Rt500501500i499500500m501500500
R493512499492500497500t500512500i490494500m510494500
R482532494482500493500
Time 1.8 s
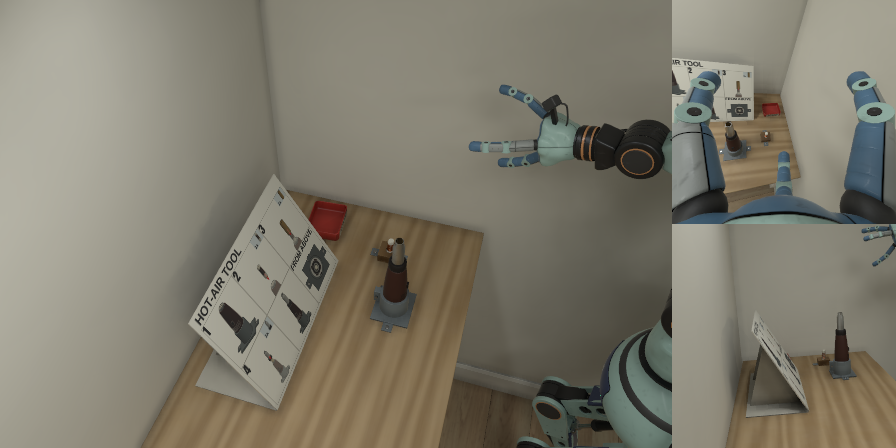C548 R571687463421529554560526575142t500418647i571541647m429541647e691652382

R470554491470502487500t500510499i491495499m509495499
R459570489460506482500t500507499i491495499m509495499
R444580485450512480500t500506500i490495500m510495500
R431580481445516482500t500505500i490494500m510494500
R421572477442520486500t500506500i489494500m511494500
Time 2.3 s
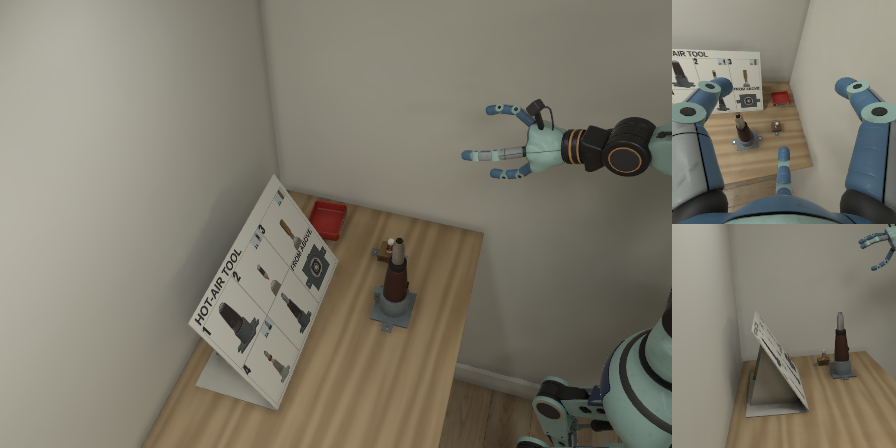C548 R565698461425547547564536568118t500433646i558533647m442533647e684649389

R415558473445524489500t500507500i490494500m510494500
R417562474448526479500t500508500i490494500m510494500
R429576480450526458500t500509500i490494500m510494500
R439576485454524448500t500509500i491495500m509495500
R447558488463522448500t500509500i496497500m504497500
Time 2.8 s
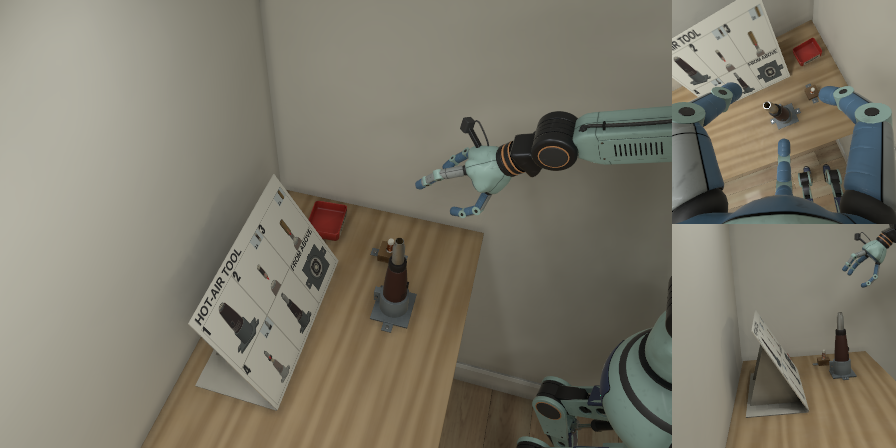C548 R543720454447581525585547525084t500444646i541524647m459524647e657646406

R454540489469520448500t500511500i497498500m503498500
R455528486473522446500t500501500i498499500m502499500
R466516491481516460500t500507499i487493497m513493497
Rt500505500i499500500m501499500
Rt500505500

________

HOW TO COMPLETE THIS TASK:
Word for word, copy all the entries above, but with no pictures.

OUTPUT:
Rt500501500i499500500m501500500
R493512499492500497500t500512500i490494500m510494500
R482532494482500493500
Time 1.8 s
C548 R571687463421529554560526575142t500418647i571541647m429541647e691652382

R470554491470502487500t500510499i491495499m509495499
R459570489460506482500t500507499i491495499m509495499
R444580485450512480500t500506500i490495500m510495500
R431580481445516482500t500505500i490494500m510494500
R421572477442520486500t500506500i489494500m511494500
Time 2.3 s
C548 R565698461425547547564536568118t500433646i558533647m442533647e684649389

R415558473445524489500t500507500i490494500m510494500
R417562474448526479500t500508500i490494500m510494500
R429576480450526458500t500509500i490494500m510494500
R439576485454524448500t500509500i491495500m509495500
R447558488463522448500t500509500i496497500m504497500
Time 2.8 s
C548 R543720454447581525585547525084t500444646i541524647m459524647e657646406

R454540489469520448500t500511500i497498500m503498500
R455528486473522446500t500501500i498499500m502499500
R466516491481516460500t500507499i487493497m513493497
Rt500505500i499500500m501499500
Rt500505500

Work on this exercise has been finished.